Claude Marmounier - Promenade impromptue

   

 Géographie intime des souvenirs d’enfance, par Claude Marmounier.

 

Promenade impromptue

 

Le calendrier des postes est tombé quand j’ai dégagé le carton marqué « précieux » et le hasard, sans doute complice, l’a laissé ouvert sur un plan détaillé, identifiable entre mille. Corbieux, mon village d’enfance.  Alors la carte, par ses symboles concrets, a ravivé les souvenirs que la mémoire se plait à faire semblant d’oublier. Les images s’animent en parcourant les lieux où j’ai grandi.

Son église, ignorée de ma famille, sera d’abord l’endroit où se jouait le « coup du portefeuille », farce connue qui nous terrassait de fous-rires, nous, les gamins de dix ans quand la main du passant, vexée, faisait place aux leçons de morale des grincheux dépourvus d’humour. À deux pas, le banc de bois abrité des regards par une haie de troènes du japon n’est pas dessiné, mais je revois les grosses vis apparentes que je triturais bêtement quelques années plus tard pour cacher mon émoi à côté d’une Mireille bien plus en avance que moi... Remontant la rue principale voilà le numéro 84, notre maison de famille avec sa façade crépie à gros grains et son large balcon, sorte de promontoire inutile, sinon pour se démarquer des voisines. Elle est restée « ma maison du bonheur » encore aujourd’hui, même si de nouveaux occupants s’y sont installés. Parce que le dessin est imprécis, mes yeux cherchent la petite place Jean Blacher, nom resté parfaitement inconnu jusqu’au jour où des garnements s’étaient entrainés au lance-pierres en visant la plaque sur fond bleue. J’avais reconnu (après avoir juré que non) faire partie de la bande et c’est devant monsieur le Maire (qui était aussi notre instituteur) et le Conseil municipal que nous avions dû, chacun notre tour, dire ce que nous avions appris sur l’œuvre de l’ancien édile, au demeurant très actif au sein de la commune durant ses mandats. Une leçon de pédagogie « intelligente » et nous avions jeté les lance-pierres.

Puis voilà la station-service tenue par Mimile, le garagiste, imposant dans sa salopette à bretelles et à la voie rocailleuse qui rouspétait d’abord quand on lui demandait de gonfler notre ballon. Je l’entends encore. 

« Et qui c’est qui m’paie l’électricité ? Vous croyez qu’ça coûte rien ? Ah ! vous mangez vot’ pain blanc la jeunesse !  Bon allez ! Donne ! »

Et les courroies du gros compresseur s’emballaient dans un bruit d’enfer ponctué de jets d’air comprimé aussi mystérieux que malodorants. Le ballon gonflé, Mimile entamait une série de jonglages qui nous laissait admiratifs car on le tenait pour faire partie des vieux qui ne pouvaient pas savoir jouer au football.

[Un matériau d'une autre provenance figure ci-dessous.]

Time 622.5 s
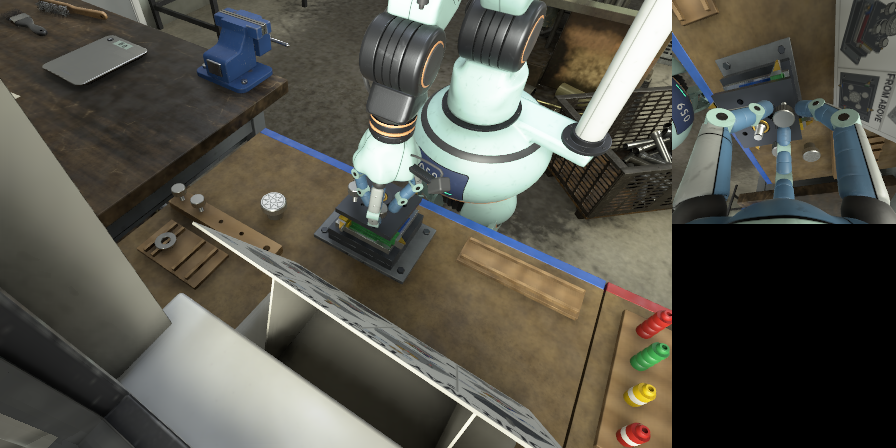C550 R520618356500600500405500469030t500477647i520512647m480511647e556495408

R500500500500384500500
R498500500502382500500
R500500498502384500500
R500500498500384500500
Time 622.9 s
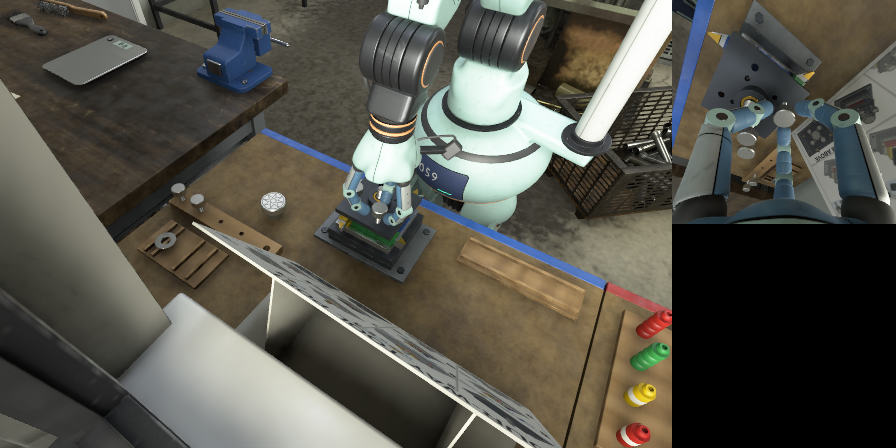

Maintenant la place principale avec sa haie de platanes qui drainait un public déjà conquis vers la lourde porte d’entrée de la salle des fêtes communale. C’est sur cette scène que, des années durant, se sont succédées les animations musicales et théâtrales. Festivités pour petits et grands qui entretiennent la vie sociale d’une cité. Je pense avoir acquis ici quelque chose de précieux, de prépondérant : la tolérance. Car si mes parents avaient des convictions fortes, des certitudes inébranlables, ils faisaient la part des choses et participaient à l’organisation des festivités, pouvaient chanter des cantiques dans la chorale ou donner la réplique sur scène à quelqu’un contre lequel ils débattaient au moment des élections. Fierté rétro active. Puis l’école communale sur la gauche arborant fièrement « École des Garçons » qui me rappelle les reproches de la maîtresse à cause du « s » dont j’affublais systématiquement le mot « parmi » alors que « jockey » (je rêvais de chevaux) m’était familier. 

J’ai refermé le calendrier des postes qui m’a emporté soixante ans en arrière sans éprouver de nostalgie consciente mais, paradoxalement, le carton « précieux » est resté  poussiéreux, ignoré, au bas de son étagère. Le cœur n’y était plus.

 

 

Ce texte fait partie du compagnonnage mis en place entre Le Nouveau Décaméron 2021 et l’atelier d’écriture Racines de Ciel, animé par l’écrivaine Isabelle Miller, dans le cadre des activités littéraires du festival Racines de Ciel.

Le thème choisi cette année était « Commémorations publiques, souvenirs privés » articulé autour de plusieurs propositions successives.

La quatrième proposition à laquelle le présent texte souscrit était : 

« Palais de mémoire ». Sur le plan d’une ville que vous connaissez bien, rebaptisez les rues, les places, les monuments selon votre géographie intérieure, puis tracez un itinéraire comme pour une visite guidée.